Tratamiento de la tendinitis tibial posterior

Esta enfermedad afecta a entre el 3,3% y el 10% de la población. Es más frecuente en mujeres de entre 40 y 50 años y suele afectar a un solo pie. Es posible que el dolor aumente al correr, saltar o incluso al caminar.

El estrés repetitivo y las pequeñas lesiones hacen que la respuesta normal de curación del tendón sea más lenta. Esto puede dar lugar a que las lesiones se produzcan dentro del tendón a un ritmo más rápido de lo que el cuerpo puede curarlas. Esto puede provocar el debilitamiento del tendón. Un tendón debilitado puede ser más vulnerable a las lesiones.

Los consejos que se dan a continuación se centran en ayudarle a recuperar la actividad normal. La gran noticia es que los síntomas de la mayoría de las personas mejoran. Los tendones pueden tardar en curarse, por lo que la mejoría puede tardar varios meses.

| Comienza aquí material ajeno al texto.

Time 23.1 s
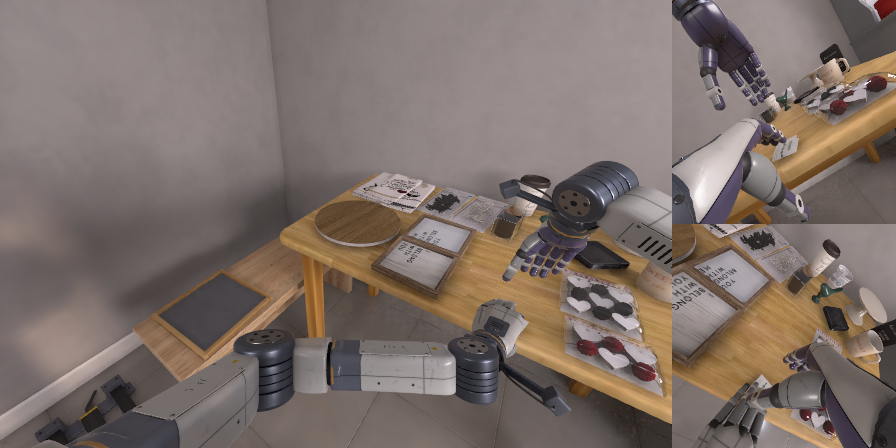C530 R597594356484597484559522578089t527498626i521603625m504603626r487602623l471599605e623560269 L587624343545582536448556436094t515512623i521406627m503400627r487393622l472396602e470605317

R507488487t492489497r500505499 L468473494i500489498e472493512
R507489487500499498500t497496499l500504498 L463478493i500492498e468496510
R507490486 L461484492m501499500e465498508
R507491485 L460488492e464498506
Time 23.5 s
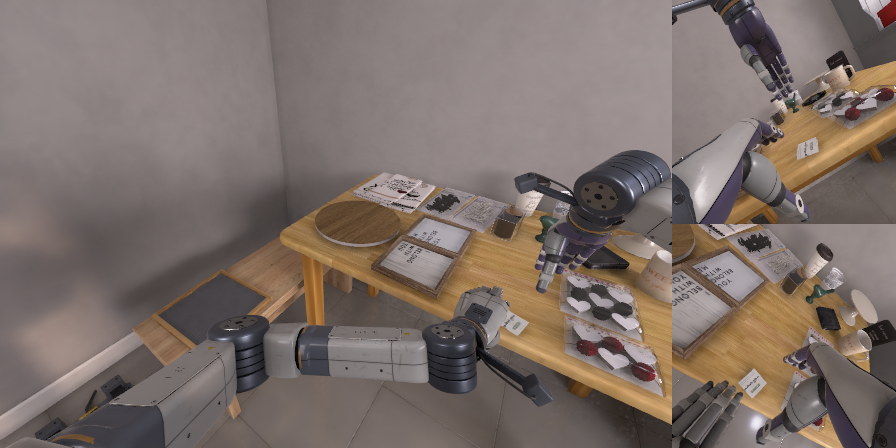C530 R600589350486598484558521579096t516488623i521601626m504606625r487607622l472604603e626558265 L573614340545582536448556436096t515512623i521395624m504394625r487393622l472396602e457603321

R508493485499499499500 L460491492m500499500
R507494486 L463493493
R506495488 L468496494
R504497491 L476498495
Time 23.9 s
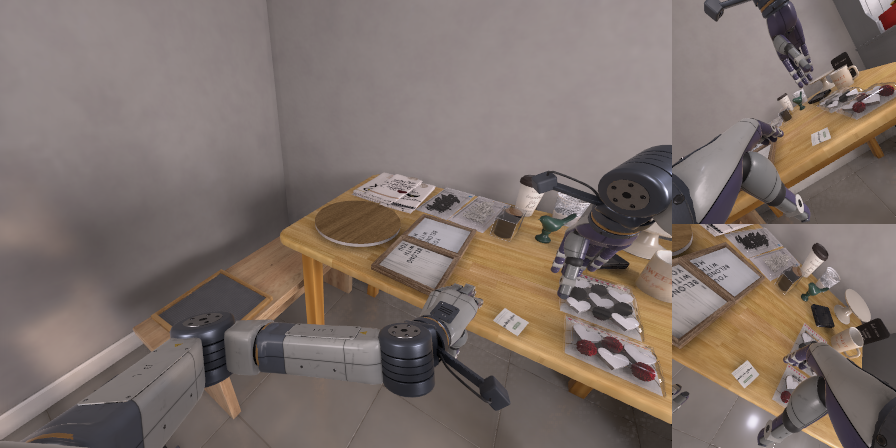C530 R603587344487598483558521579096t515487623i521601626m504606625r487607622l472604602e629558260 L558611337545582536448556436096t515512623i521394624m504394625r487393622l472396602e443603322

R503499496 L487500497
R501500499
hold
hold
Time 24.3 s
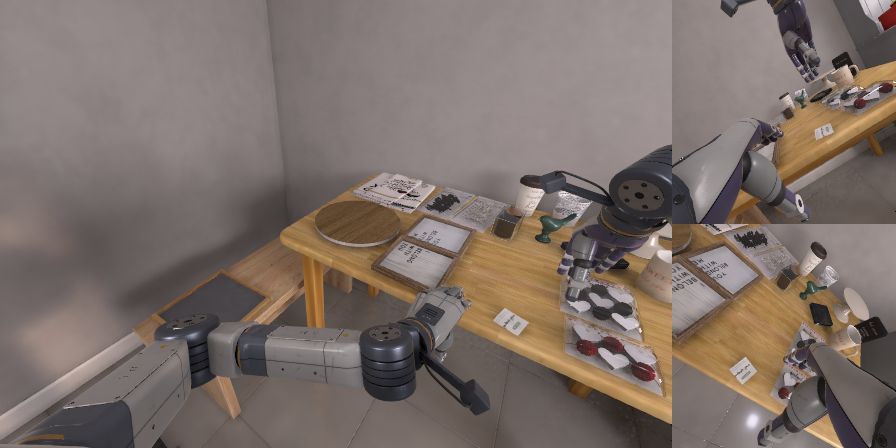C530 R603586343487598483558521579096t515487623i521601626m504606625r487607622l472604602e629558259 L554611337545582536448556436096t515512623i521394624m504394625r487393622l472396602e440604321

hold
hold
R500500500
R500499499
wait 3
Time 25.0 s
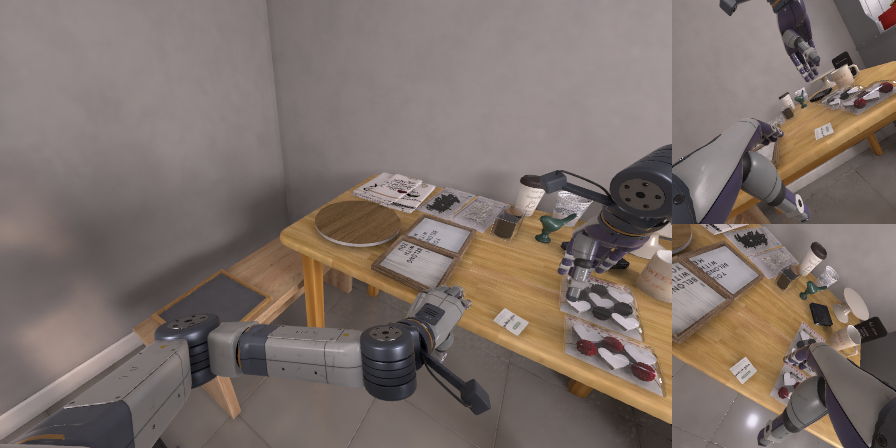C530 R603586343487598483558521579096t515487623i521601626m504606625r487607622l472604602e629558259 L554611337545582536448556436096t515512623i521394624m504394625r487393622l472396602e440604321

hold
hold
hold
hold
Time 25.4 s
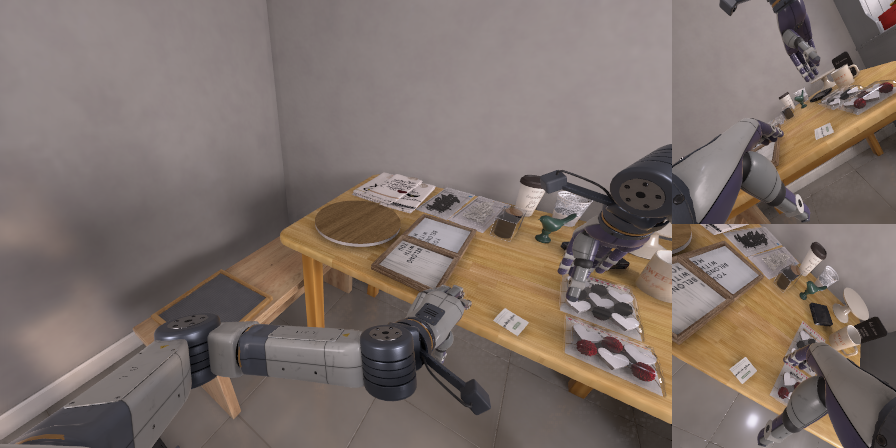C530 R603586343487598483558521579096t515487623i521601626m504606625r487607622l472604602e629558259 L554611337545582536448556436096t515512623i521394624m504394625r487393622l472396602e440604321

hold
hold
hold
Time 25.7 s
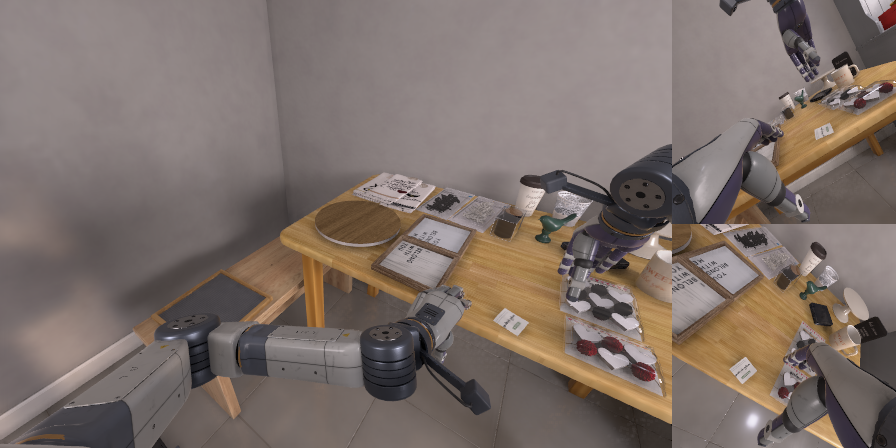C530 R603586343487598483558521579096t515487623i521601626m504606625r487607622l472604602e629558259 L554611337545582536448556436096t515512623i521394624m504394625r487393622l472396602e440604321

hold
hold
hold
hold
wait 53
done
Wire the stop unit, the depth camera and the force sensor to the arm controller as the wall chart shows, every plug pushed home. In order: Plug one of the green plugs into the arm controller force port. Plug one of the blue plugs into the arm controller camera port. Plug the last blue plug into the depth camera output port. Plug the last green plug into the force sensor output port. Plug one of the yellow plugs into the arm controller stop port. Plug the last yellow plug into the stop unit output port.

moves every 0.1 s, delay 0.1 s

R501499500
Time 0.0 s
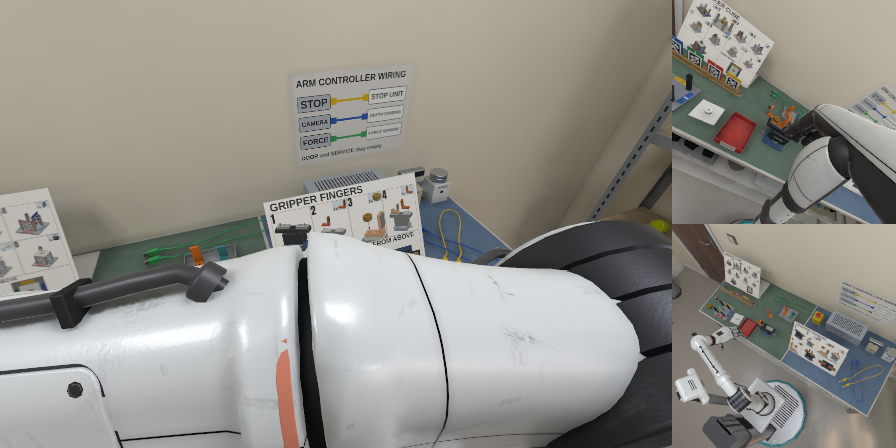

La forma en que gestiones la carga a través del tendón será clave para el proceso de curación. Debe reducir la carga aumentando la fuerza del tendón y, a continuación, fortalecer gradualmente el músculo/tendón para volver a la situación anterior a los síntomas.

Calzado: El mejor apoyo para el tendón tibial posterior es cambiar a zapatillas de deporte cómodas o botas de montaña con un ligero tacón. Los zapatos muy planos pueden agravar los síntomas, sobre todo si también tiene los músculos de la pantorrilla tensos. Es importante tener en cuenta que los zapatos con suelas flexibles suelen ofrecer menos apoyo al pie y pueden aumentar la tensión en los tejidos blandos del pie y el tobillo. Si su calzado lleva cordones, asegúrese de que están bien atados.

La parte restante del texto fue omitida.